Pandora no pudo evitar sonreír ante el gesto de sus hermanos, le alegraba el hecho de estar de nuevo los tres juntos, asi que no tardo en unírseles en un múltiple abrazo. El pequeño felino veía la escena y camino hasta escabullirse entre los pies, encontrando los de su ama, quien lo cargó como si fuera un bebé.

-Quiero ver a Shun- dijo de repente viendo a sus hermanos que la miraban con sorpresa.

-June, te das cuenta que si papá te descubre.. no tengo idea de lo que haría- Pandora pensó bien sus palabras que ahora sonaban con temor -Se que no sería la primera vez que haces esto pero la situación ahorita es de sumo cuidado, papá podría entrar en cualquier momento- explicaba mirando a su hermana temiendo lo que pudiera ocurrirle por sus hechos.

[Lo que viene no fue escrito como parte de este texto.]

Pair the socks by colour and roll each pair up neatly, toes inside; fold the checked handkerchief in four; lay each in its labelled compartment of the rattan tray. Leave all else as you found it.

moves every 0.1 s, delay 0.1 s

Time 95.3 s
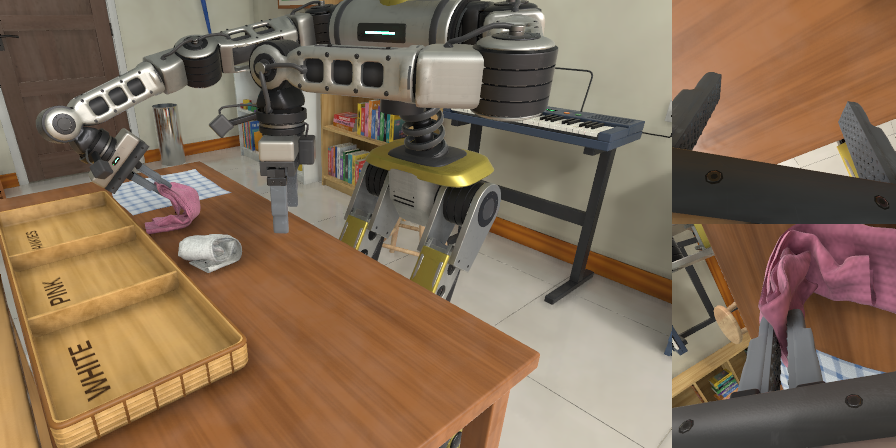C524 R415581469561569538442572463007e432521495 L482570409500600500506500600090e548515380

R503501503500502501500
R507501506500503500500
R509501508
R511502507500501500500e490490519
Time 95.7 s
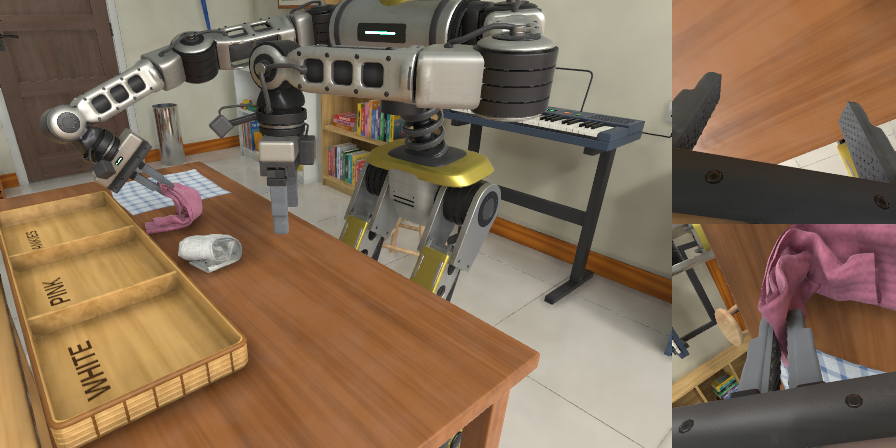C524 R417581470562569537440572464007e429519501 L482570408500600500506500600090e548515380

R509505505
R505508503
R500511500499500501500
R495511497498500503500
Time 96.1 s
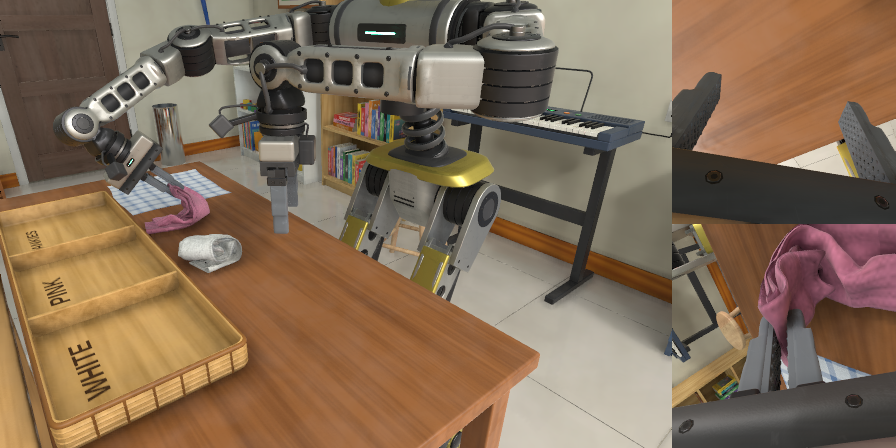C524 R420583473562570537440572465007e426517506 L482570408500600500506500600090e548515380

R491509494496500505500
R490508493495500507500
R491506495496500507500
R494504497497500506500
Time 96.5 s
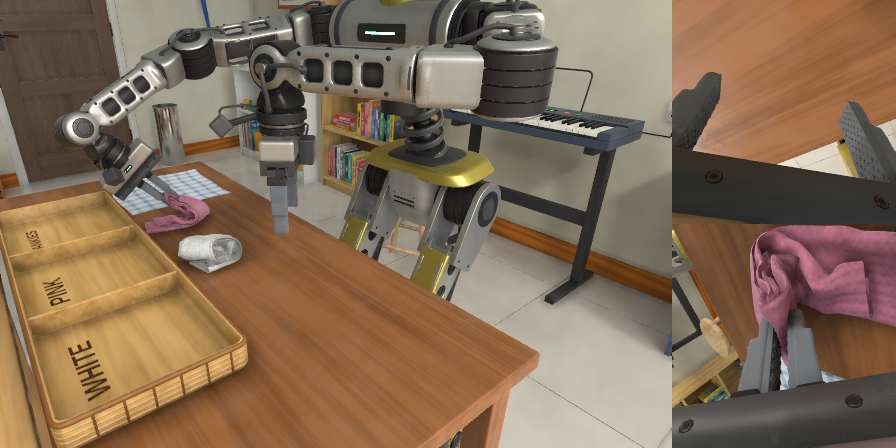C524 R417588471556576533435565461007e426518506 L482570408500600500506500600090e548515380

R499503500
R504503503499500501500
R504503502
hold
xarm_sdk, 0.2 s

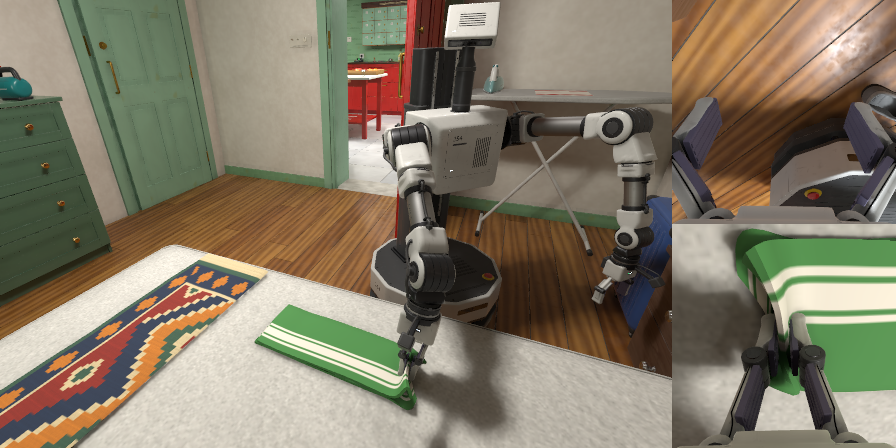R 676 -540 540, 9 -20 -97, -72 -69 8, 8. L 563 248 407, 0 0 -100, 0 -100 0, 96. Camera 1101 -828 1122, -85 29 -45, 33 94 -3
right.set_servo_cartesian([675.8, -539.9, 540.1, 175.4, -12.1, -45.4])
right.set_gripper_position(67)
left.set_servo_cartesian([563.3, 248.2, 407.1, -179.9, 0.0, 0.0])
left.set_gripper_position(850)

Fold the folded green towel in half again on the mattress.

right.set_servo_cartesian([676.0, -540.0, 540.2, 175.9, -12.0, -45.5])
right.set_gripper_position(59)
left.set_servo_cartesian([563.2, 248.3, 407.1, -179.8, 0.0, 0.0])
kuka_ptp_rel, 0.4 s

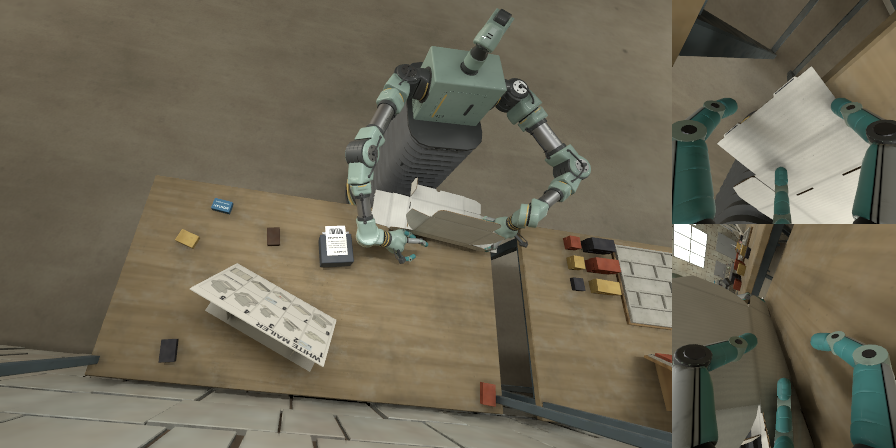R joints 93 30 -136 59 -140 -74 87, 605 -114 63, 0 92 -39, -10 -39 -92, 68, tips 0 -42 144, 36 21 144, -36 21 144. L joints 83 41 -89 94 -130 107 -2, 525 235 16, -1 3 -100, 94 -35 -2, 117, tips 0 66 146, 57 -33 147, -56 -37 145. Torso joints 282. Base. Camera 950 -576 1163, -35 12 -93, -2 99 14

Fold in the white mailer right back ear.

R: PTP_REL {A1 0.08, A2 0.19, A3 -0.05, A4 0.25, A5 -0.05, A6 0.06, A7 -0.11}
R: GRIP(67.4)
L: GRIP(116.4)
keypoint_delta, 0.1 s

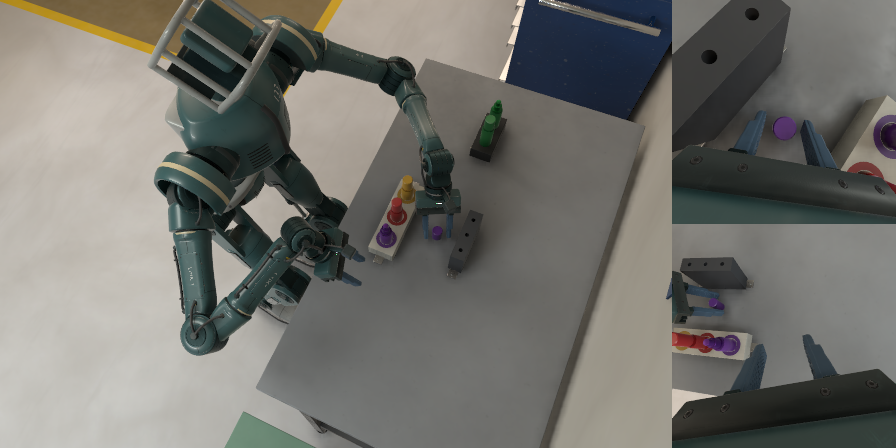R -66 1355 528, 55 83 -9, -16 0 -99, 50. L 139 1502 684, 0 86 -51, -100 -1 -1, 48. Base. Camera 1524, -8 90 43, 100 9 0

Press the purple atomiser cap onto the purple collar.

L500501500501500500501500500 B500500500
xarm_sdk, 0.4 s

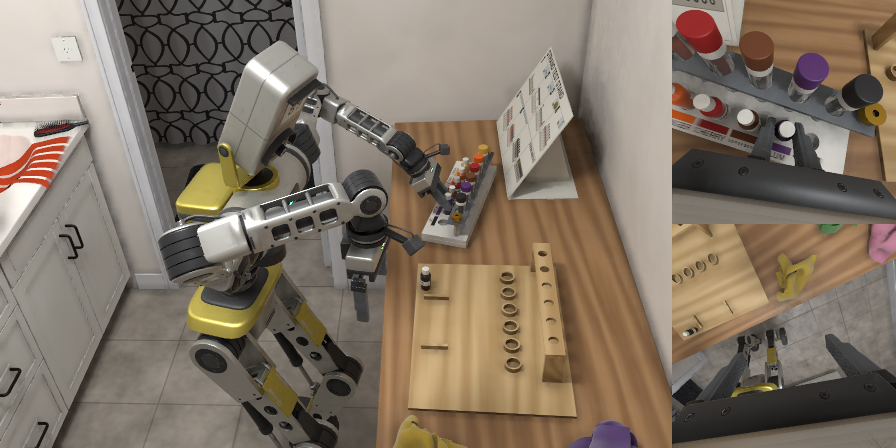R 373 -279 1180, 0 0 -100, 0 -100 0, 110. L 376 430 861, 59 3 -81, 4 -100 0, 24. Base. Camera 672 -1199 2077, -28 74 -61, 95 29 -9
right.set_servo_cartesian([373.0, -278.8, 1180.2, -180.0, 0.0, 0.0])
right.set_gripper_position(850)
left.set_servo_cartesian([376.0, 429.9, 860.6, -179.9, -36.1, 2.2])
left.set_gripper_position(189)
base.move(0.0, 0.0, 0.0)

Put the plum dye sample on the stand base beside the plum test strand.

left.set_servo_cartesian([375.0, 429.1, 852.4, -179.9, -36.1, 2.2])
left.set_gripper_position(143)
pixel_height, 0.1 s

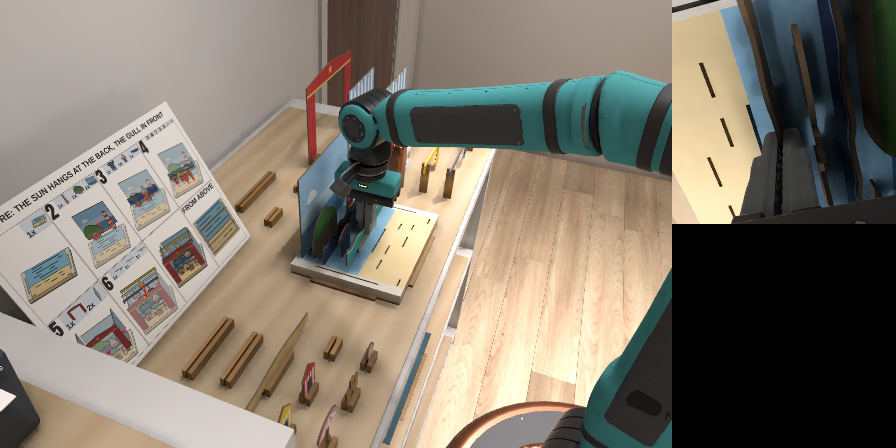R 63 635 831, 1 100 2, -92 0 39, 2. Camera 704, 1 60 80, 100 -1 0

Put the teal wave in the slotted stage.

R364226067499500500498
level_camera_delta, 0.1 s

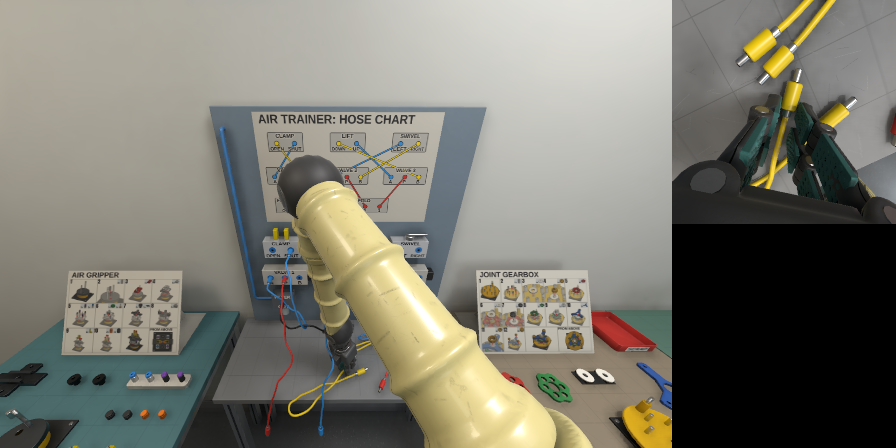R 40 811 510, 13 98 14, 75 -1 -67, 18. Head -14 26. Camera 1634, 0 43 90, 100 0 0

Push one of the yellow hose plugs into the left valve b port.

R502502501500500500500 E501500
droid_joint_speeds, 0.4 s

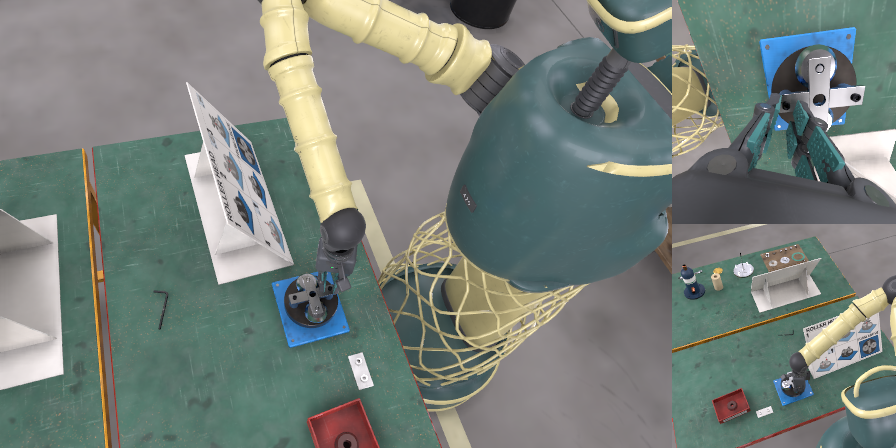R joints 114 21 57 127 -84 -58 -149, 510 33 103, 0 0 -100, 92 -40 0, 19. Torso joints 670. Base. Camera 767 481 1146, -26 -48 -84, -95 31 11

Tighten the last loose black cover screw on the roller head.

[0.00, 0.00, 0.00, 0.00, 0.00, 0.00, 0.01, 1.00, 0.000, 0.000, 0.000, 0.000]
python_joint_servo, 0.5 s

-Por favor, no sé cómo dejaron a Shun esos animales que se hacen llamar guardaespaldas-

-Aun así, es peligroso-

-Hmm... ¿Y si me quedo en tu habitación cuidando que no entre nadie?- preguntó con calma Hades, cualquier cosa que pudiera hacer para que su hermana no estuviera triste valía mas es ese momento.

-¿Enserio harías eso?- June abrió sus ojos de felicidad y sorpresa. Hades sonrió, le parecía ver a su pequeña hermanita cuando quería caramelos.

-Si, después de todo, no creo que se atreva a entrar aquí pasadas las once- dijo manteniendo la misma calma.

Pandora parecía estar al borde del suspenso. De los tres, era la que mas temor le tenía a su padre pero estaba dispuesta de igual manera a ayudar a su hermana, pensaba en que no quería que June sufriera el mismo futuro igual que ella.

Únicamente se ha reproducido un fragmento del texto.